I tried with getting circumcenter of triangle ABC, but seems hard to prove it forms an equilateral triangle with side AC.

Also if trying from equilateral and form an Isosceles triangle with two angles of $24^{\circ}$, and then form another isosceles triangle with top angle to be $\angle{B}=24^{\circ}$, it is not easy to prove that $\angle{ADC}=54^{\circ}$.

I tried with getting circumcenter of triangle ABC, but seems hard to prove it forms an equilateral triangle with side AC. — r ne, Nov 03 '21 at 08:50
There is only one relationship: $\angle{B}+\angle{BCD}=54^{\circ}$. This problem is not solvable by angle chasing, at least not this way. — r ne, Nov 03 '21 at 09:11

score 3 · Accepted Answer · answered Nov 05 '21 at 17:04

3

Draw isosceles triangle $ACE$ such that $CA=CE$.

Let the circumcentre of $\triangle DEC$ be $F$ and draw the equilateral triangle $DEF$.

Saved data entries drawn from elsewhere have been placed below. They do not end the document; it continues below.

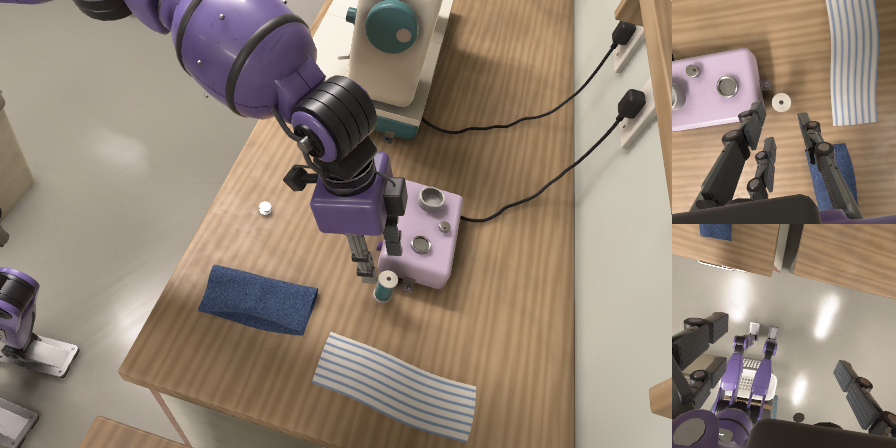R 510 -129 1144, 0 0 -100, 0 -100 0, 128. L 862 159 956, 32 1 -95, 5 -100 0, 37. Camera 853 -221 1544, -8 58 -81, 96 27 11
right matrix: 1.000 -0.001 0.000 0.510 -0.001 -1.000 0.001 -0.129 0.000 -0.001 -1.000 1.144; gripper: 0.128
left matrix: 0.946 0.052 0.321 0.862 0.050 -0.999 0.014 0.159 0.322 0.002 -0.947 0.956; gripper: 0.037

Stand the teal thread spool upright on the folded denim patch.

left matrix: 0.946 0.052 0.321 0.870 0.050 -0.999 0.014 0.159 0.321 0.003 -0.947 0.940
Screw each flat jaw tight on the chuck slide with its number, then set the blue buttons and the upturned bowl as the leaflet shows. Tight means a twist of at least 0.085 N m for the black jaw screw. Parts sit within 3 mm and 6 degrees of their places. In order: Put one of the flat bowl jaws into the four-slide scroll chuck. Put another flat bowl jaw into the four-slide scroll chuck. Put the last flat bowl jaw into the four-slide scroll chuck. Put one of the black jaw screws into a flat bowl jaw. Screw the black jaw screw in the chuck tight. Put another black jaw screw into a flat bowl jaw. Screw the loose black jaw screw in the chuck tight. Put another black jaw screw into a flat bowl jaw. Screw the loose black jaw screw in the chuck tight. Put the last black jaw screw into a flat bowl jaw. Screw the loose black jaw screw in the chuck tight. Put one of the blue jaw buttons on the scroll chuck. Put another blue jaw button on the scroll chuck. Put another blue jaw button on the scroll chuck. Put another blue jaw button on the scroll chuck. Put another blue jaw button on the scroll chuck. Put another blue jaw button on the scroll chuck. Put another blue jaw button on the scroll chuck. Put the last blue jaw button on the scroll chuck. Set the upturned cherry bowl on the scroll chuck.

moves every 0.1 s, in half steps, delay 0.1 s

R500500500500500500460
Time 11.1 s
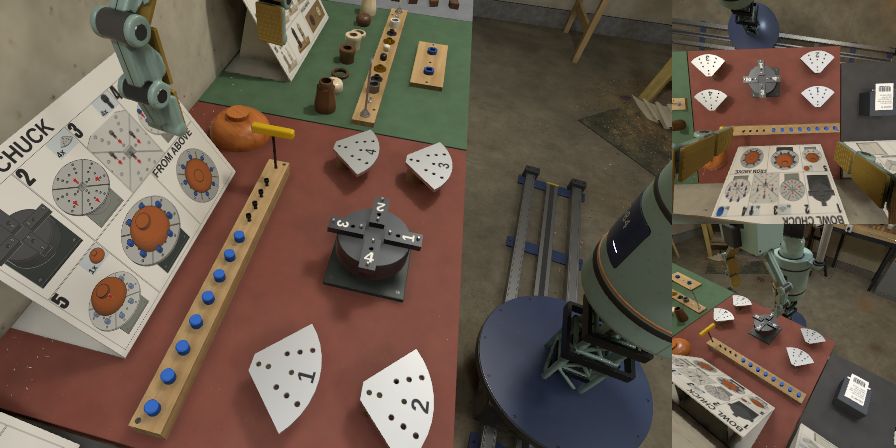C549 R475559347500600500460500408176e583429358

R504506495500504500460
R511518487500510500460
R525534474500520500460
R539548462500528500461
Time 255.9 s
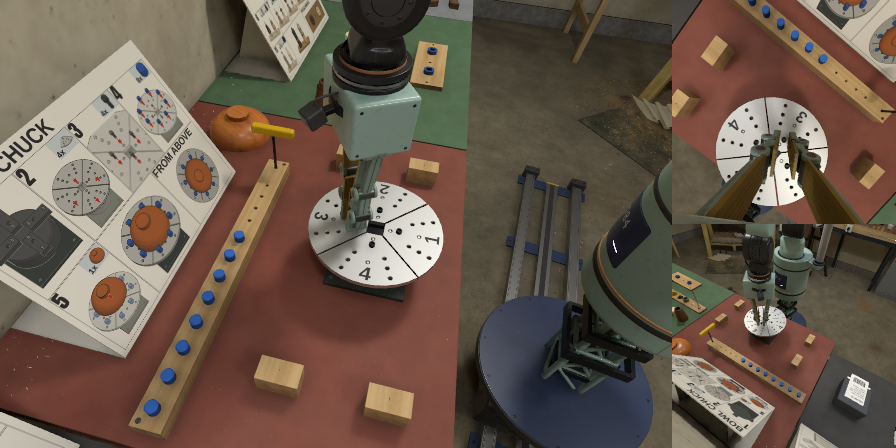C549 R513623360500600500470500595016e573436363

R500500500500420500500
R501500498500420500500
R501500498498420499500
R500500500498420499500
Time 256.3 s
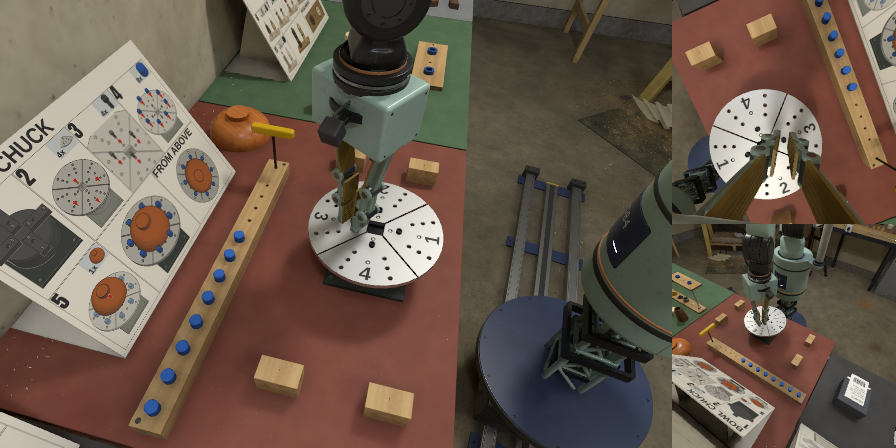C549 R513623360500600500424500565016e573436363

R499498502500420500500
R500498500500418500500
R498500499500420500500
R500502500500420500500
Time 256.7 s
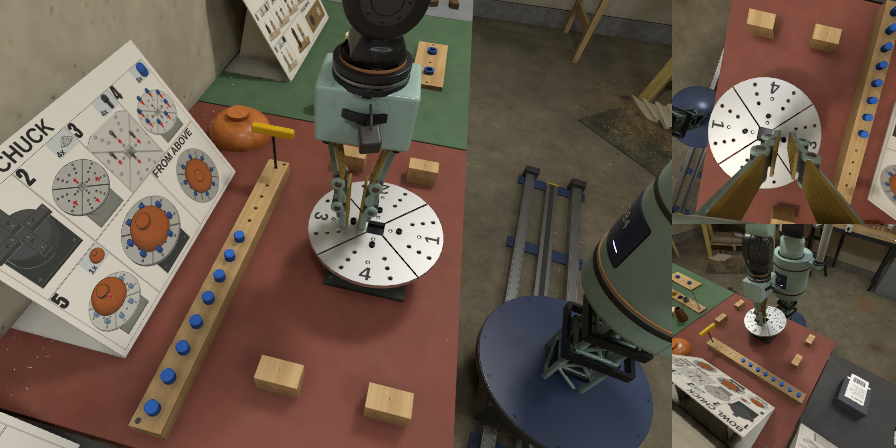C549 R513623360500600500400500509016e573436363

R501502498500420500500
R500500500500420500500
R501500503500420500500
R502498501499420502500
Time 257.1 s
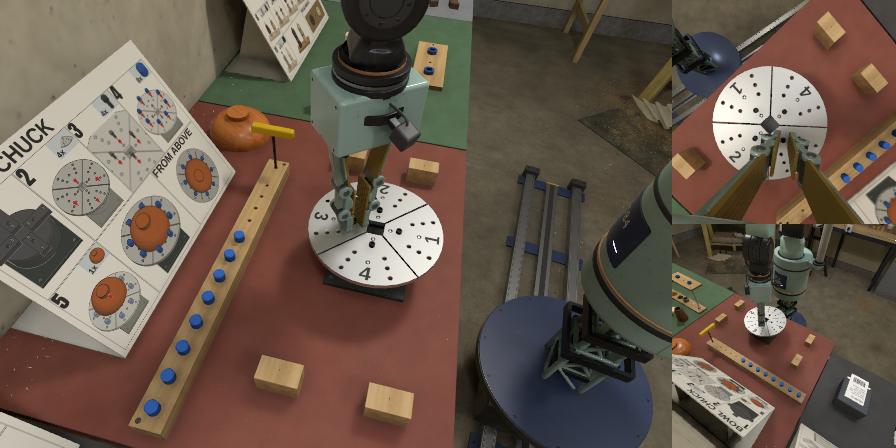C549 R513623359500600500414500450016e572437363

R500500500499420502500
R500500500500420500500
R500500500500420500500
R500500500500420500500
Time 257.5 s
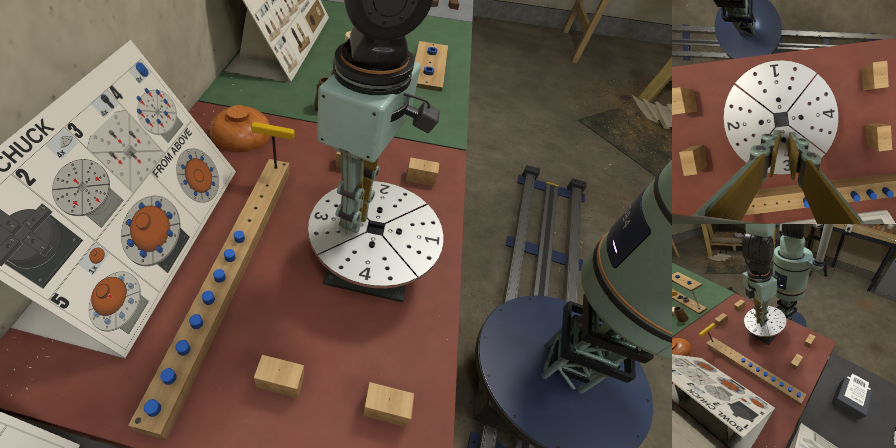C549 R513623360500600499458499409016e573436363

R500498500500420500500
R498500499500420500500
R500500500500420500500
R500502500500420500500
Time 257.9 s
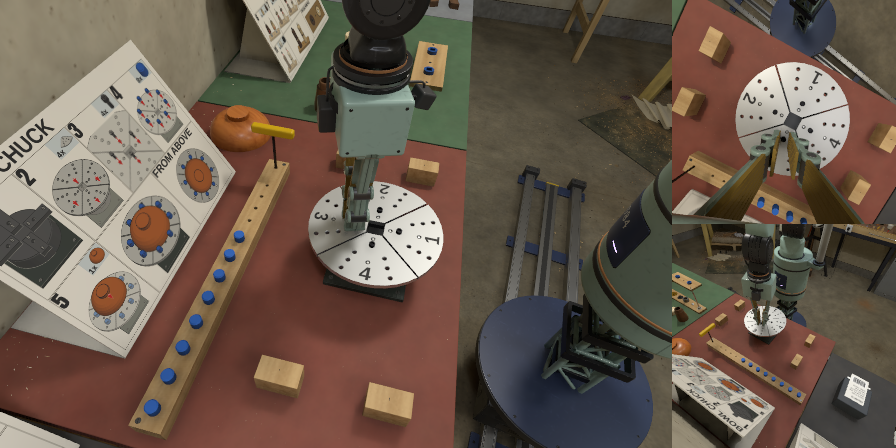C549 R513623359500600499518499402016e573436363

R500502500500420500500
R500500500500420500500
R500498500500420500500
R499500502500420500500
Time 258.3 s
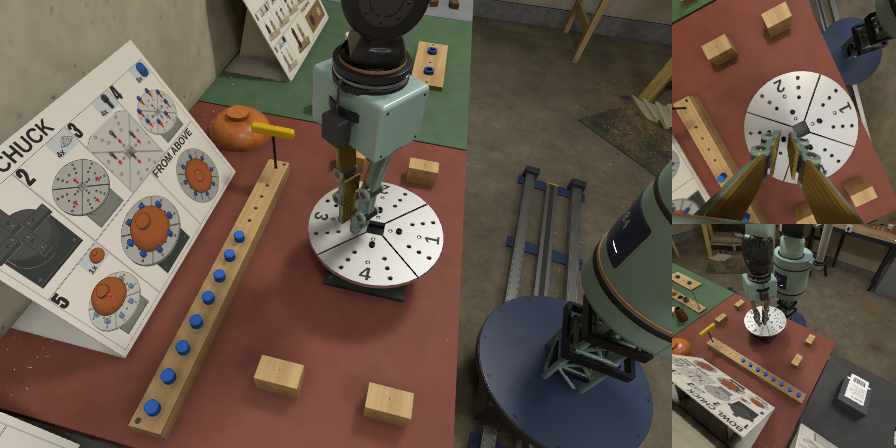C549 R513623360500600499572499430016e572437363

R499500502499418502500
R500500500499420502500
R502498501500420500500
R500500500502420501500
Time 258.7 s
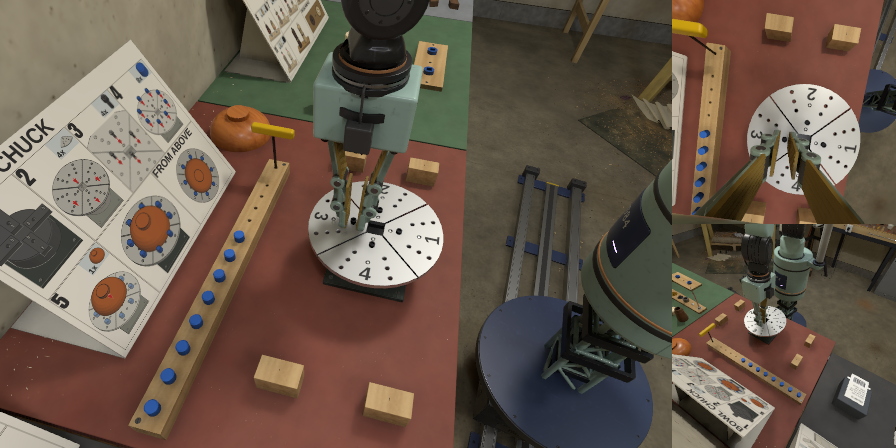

$\angle CEF=\angle ECF=36^\circ$.

Now construct another equilateral triangle with side $CE$ as in the figure.

$\angle DEG=36^\circ$

$\therefore\triangle DEG\cong\triangle FEC\text{ (S-A-S)}\\ \implies DE=DG.$

Also $\angle BDG=72^\circ.$

Then mark point $H$ on $CE$ such that $CF=CH$.

$\therefore \angle CHF=\angle CFH=72^\circ$.

Also $\triangle EHF$ is isosceles.

Now we can see $\triangle EDG\sim\triangle EHF$. From there we can prove that $\triangle BGE\sim \triangle CFE$.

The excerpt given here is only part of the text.